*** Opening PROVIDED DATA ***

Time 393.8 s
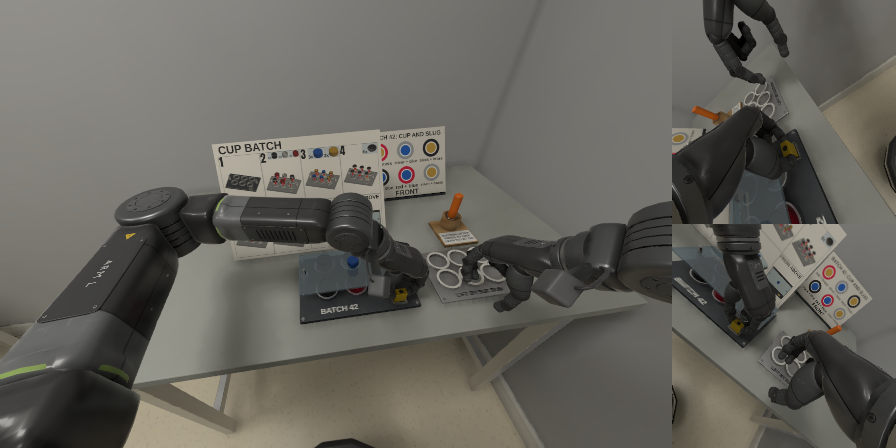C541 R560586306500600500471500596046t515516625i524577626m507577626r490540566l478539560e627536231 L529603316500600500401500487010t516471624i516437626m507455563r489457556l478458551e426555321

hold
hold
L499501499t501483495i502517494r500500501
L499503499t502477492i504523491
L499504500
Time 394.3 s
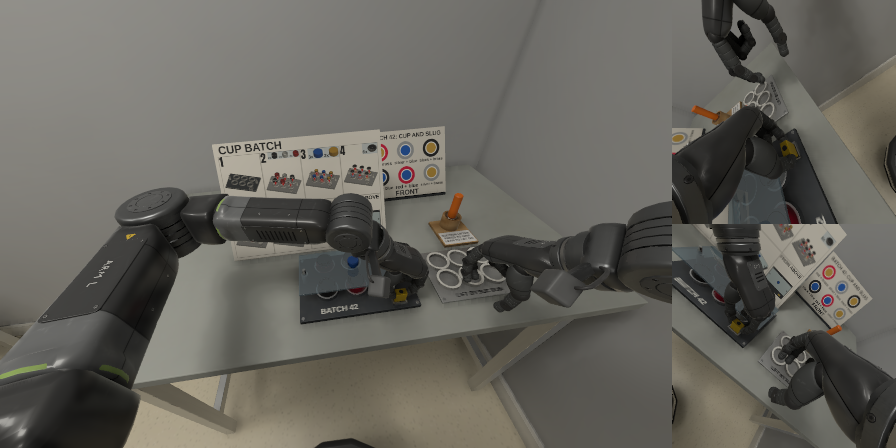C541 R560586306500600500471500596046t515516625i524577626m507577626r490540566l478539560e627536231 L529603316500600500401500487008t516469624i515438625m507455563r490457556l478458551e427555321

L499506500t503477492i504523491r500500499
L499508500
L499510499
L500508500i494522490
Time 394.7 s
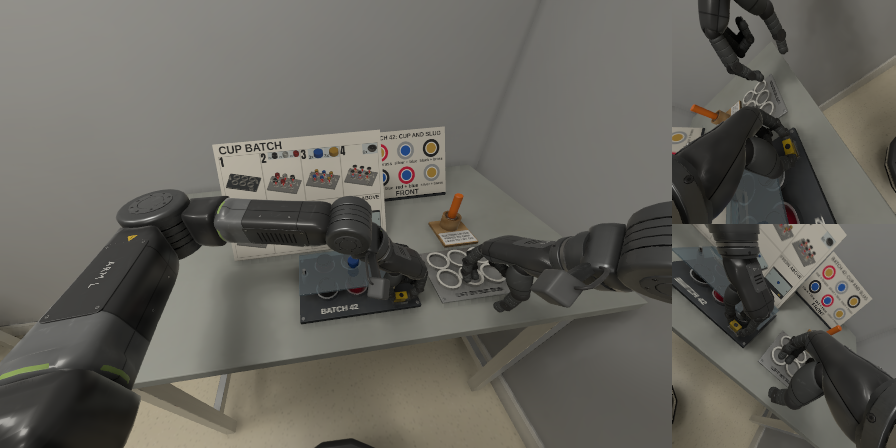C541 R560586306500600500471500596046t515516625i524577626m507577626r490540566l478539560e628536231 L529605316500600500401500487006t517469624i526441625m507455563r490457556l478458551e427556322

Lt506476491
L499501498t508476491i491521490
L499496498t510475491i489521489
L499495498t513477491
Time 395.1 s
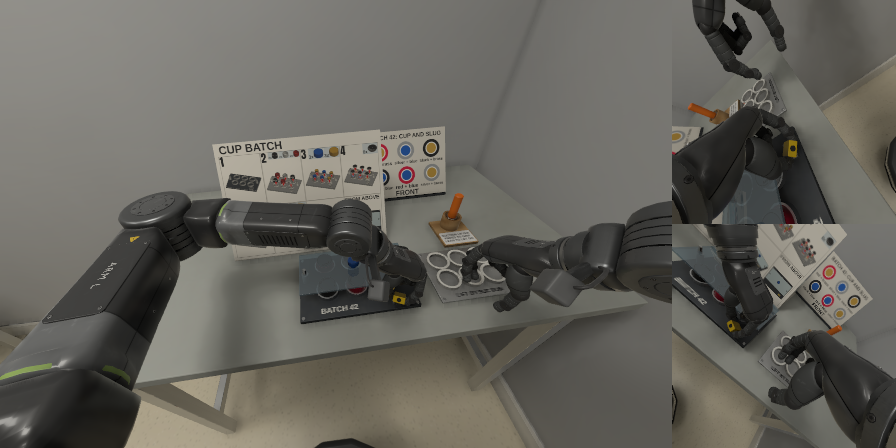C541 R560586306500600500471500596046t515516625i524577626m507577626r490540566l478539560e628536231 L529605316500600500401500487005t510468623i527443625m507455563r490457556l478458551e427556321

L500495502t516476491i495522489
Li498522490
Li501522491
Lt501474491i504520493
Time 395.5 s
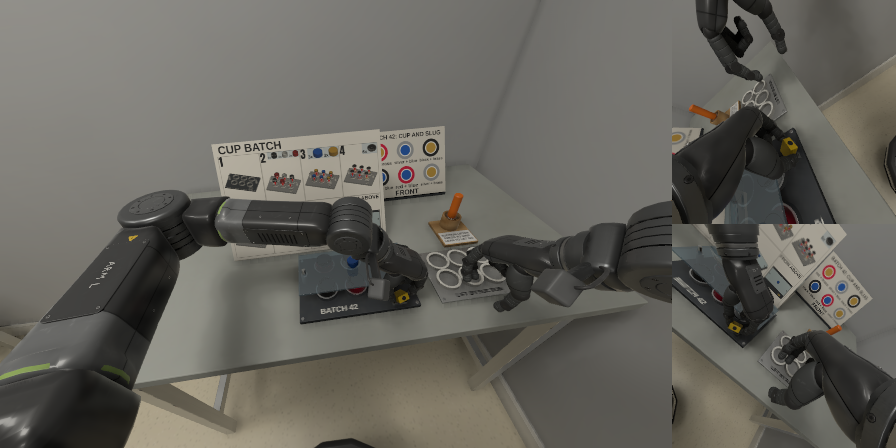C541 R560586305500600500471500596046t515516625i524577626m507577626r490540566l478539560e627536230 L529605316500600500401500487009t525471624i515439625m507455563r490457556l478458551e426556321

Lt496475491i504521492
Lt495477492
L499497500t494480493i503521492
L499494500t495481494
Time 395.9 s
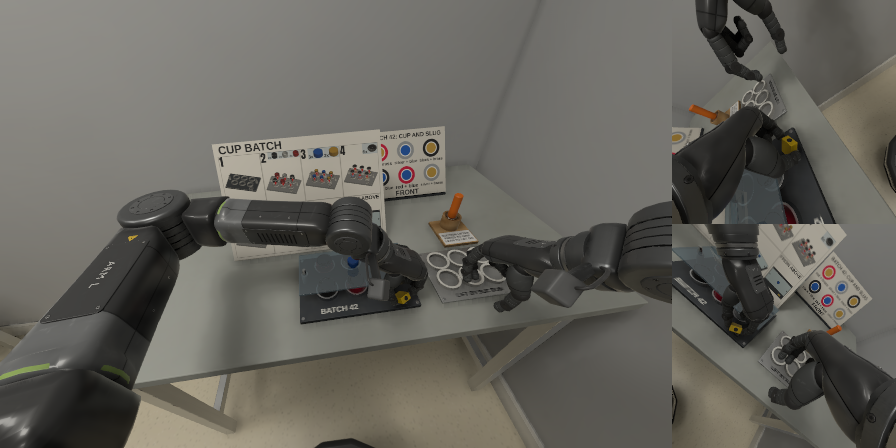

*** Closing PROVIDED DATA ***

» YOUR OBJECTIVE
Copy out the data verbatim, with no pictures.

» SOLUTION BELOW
Time 393.8 s
C541 R560586306500600500471500596046t515516625i524577626m507577626r490540566l478539560e627536231 L529603316500600500401500487010t516471624i516437626m507455563r489457556l478458551e426555321

hold
hold
L499501499t501483495i502517494r500500501
L499503499t502477492i504523491
L499504500
Time 394.3 s
C541 R560586306500600500471500596046t515516625i524577626m507577626r490540566l478539560e627536231 L529603316500600500401500487008t516469624i515438625m507455563r490457556l478458551e427555321

L499506500t503477492i504523491r500500499
L499508500
L499510499
L500508500i494522490
Time 394.7 s
C541 R560586306500600500471500596046t515516625i524577626m507577626r490540566l478539560e628536231 L529605316500600500401500487006t517469624i526441625m507455563r490457556l478458551e427556322

Lt506476491
L499501498t508476491i491521490
L499496498t510475491i489521489
L499495498t513477491
Time 395.1 s
C541 R560586306500600500471500596046t515516625i524577626m507577626r490540566l478539560e628536231 L529605316500600500401500487005t510468623i527443625m507455563r490457556l478458551e427556321

L500495502t516476491i495522489
Li498522490
Li501522491
Lt501474491i504520493
Time 395.5 s
C541 R560586305500600500471500596046t515516625i524577626m507577626r490540566l478539560e627536230 L529605316500600500401500487009t525471624i515439625m507455563r490457556l478458551e426556321

Lt496475491i504521492
Lt495477492
L499497500t494480493i503521492
L499494500t495481494
Time 395.9 s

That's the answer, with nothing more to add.